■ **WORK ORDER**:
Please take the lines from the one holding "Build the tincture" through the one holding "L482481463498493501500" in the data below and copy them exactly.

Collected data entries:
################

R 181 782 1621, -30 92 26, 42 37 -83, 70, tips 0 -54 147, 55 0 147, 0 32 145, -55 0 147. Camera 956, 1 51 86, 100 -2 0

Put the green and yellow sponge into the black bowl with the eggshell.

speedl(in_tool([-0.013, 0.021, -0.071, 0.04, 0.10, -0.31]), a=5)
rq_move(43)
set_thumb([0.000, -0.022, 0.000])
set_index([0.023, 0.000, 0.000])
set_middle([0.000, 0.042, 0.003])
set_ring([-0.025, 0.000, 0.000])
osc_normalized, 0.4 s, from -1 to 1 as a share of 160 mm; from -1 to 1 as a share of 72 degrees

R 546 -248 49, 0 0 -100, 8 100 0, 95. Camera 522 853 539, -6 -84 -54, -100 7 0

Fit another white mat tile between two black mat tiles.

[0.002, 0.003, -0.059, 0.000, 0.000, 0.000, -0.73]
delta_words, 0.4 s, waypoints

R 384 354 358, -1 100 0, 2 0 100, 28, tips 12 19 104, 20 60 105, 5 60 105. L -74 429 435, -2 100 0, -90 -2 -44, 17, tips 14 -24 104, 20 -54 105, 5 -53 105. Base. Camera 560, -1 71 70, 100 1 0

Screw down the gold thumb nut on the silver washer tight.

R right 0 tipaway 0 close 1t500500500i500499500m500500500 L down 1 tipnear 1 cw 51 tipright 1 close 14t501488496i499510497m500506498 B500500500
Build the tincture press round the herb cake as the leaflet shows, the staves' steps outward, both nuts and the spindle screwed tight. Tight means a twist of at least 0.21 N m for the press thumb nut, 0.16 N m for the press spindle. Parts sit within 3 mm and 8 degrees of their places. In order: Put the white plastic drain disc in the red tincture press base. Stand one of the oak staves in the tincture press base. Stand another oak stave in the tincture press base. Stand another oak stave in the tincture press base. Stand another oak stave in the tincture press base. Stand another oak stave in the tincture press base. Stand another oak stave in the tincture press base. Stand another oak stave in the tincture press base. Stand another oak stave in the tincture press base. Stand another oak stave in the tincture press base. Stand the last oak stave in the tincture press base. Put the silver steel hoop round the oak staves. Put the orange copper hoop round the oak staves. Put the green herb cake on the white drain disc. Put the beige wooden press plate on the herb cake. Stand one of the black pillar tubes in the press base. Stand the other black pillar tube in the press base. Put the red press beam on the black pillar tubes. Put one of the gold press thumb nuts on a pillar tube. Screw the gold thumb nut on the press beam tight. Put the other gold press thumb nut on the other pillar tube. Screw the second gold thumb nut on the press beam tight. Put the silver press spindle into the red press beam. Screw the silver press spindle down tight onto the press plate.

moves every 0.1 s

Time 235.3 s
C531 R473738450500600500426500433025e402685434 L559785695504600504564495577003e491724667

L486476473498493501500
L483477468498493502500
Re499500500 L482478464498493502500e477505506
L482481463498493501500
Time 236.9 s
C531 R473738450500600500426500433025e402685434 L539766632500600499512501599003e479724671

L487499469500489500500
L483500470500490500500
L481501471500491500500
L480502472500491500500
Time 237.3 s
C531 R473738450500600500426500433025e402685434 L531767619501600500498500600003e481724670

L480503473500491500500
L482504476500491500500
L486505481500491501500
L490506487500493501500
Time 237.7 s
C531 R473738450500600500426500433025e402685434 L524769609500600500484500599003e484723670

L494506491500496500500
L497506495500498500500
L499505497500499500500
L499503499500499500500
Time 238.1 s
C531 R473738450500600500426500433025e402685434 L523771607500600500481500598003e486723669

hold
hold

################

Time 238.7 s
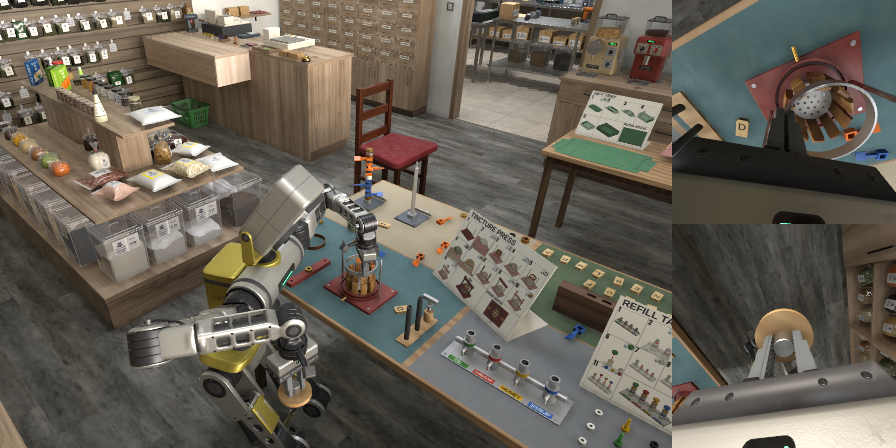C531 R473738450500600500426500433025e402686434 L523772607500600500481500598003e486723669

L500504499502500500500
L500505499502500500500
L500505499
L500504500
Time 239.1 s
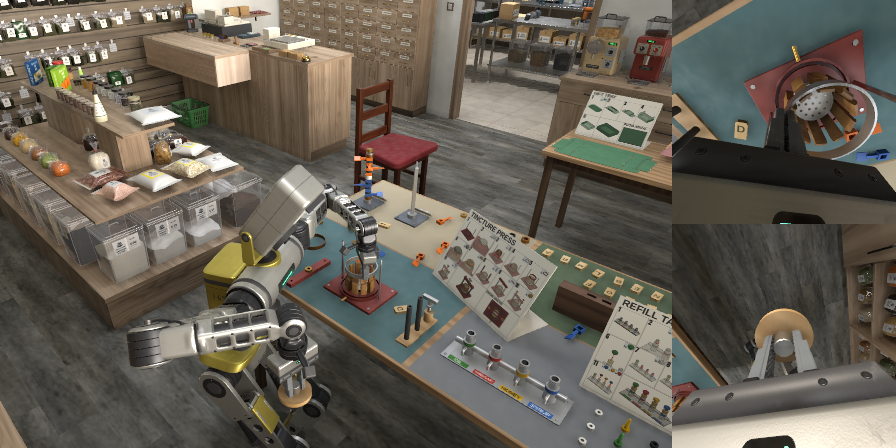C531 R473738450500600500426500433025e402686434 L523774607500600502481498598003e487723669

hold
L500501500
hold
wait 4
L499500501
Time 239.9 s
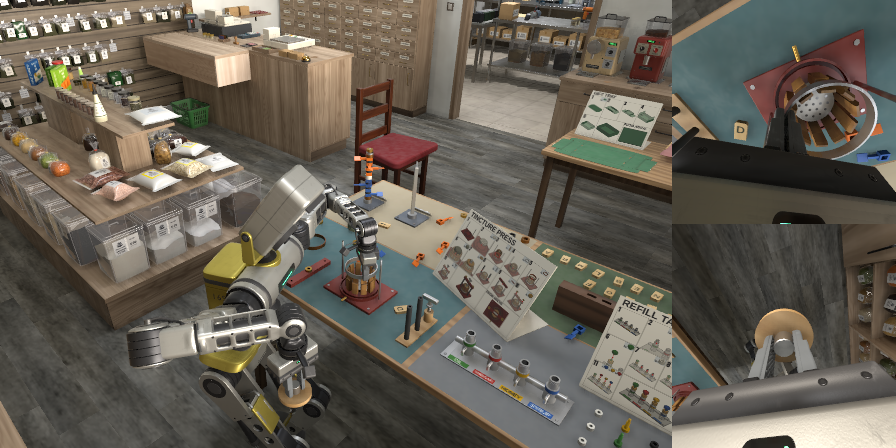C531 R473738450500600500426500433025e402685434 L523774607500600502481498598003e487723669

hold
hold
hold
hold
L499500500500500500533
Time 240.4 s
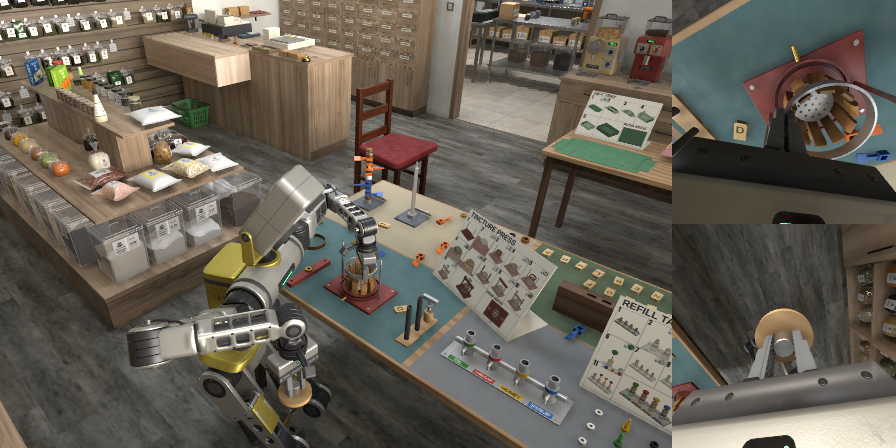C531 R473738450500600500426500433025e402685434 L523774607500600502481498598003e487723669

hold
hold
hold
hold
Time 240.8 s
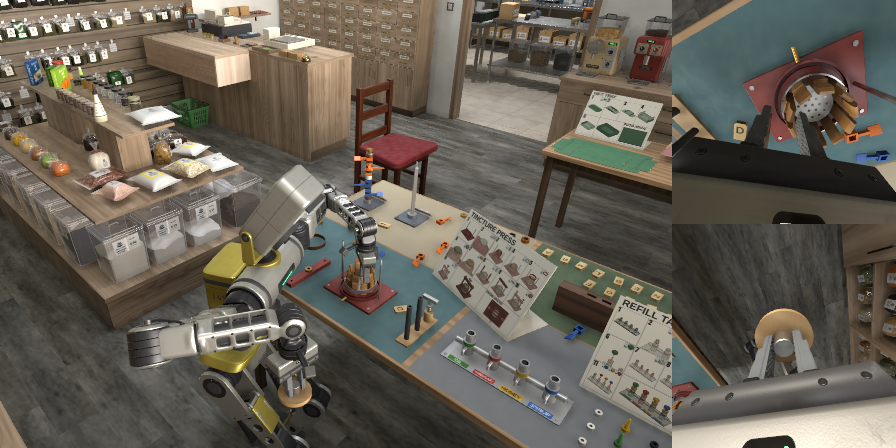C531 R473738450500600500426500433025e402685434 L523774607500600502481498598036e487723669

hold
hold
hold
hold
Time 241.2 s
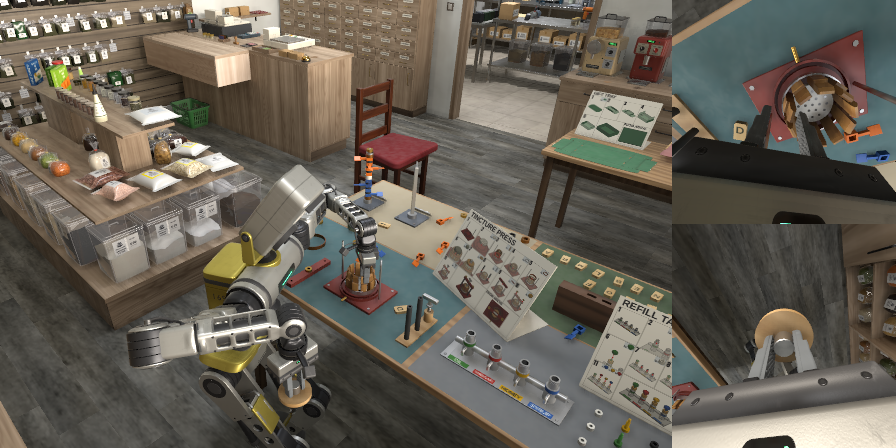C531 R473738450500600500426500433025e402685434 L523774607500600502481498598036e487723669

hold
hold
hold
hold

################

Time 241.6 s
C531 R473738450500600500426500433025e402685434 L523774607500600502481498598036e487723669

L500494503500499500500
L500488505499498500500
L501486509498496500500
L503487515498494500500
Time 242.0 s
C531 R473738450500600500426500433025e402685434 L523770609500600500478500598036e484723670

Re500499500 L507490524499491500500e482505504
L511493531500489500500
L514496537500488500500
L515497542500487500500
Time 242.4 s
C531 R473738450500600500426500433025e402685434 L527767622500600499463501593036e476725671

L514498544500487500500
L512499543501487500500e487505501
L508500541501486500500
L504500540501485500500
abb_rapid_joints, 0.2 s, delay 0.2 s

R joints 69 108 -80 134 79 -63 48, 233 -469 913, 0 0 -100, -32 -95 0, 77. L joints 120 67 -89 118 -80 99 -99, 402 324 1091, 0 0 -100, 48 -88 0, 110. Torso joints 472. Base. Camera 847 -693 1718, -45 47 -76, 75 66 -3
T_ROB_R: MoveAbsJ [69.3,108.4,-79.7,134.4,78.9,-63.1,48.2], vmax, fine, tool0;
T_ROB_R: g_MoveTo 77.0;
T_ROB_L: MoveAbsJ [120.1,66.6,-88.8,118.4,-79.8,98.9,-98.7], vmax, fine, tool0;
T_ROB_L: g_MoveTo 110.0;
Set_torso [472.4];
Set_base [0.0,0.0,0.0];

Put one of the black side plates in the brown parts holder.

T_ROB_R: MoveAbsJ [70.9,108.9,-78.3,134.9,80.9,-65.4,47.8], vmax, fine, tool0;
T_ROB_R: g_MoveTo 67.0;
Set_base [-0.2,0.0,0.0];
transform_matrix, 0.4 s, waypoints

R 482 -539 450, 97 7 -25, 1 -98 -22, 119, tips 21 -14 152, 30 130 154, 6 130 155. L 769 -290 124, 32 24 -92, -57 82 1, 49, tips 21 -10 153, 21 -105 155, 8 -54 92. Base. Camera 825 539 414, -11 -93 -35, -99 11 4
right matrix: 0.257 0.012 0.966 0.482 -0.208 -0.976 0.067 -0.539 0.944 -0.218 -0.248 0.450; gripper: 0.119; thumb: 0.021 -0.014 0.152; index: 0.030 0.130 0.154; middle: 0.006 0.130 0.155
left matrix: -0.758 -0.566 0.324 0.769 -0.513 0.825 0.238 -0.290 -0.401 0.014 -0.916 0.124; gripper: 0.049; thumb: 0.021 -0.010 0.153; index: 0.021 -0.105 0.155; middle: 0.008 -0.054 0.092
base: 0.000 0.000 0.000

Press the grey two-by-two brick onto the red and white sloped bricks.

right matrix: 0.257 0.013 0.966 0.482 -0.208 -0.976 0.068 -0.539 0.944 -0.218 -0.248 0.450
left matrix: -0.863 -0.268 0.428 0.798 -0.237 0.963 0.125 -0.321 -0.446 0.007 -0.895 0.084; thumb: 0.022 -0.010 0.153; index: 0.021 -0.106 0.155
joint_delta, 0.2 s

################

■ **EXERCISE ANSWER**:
Build the tincture press round the herb cake as the leaflet shows, the staves' steps outward, both nuts and the spindle screwed tight. Tight means a twist of at least 0.21 N m for the press thumb nut, 0.16 N m for the press spindle. Parts sit within 3 mm and 8 degrees of their places. In order: Put the white plastic drain disc in the red tincture press base. Stand one of the oak staves in the tincture press base. Stand another oak stave in the tincture press base. Stand another oak stave in the tincture press base. Stand another oak stave in the tincture press base. Stand another oak stave in the tincture press base. Stand another oak stave in the tincture press base. Stand another oak stave in the tincture press base. Stand another oak stave in the tincture press base. Stand another oak stave in the tincture press base. Stand the last oak stave in the tincture press base. Put the silver steel hoop round the oak staves. Put the orange copper hoop round the oak staves. Put the green herb cake on the white drain disc. Put the beige wooden press plate on the herb cake. Stand one of the black pillar tubes in the press base. Stand the other black pillar tube in the press base. Put the red press beam on the black pillar tubes. Put one of the gold press thumb nuts on a pillar tube. Screw the gold thumb nut on the press beam tight. Put the other gold press thumb nut on the other pillar tube. Screw the second gold thumb nut on the press beam tight. Put the silver press spindle into the red press beam. Screw the silver press spindle down tight onto the press plate.

moves every 0.1 s

Time 235.3 s
C531 R473738450500600500426500433025e402685434 L559785695504600504564495577003e491724667

L486476473498493501500
L483477468498493502500
Re499500500 L482478464498493502500e477505506
L482481463498493501500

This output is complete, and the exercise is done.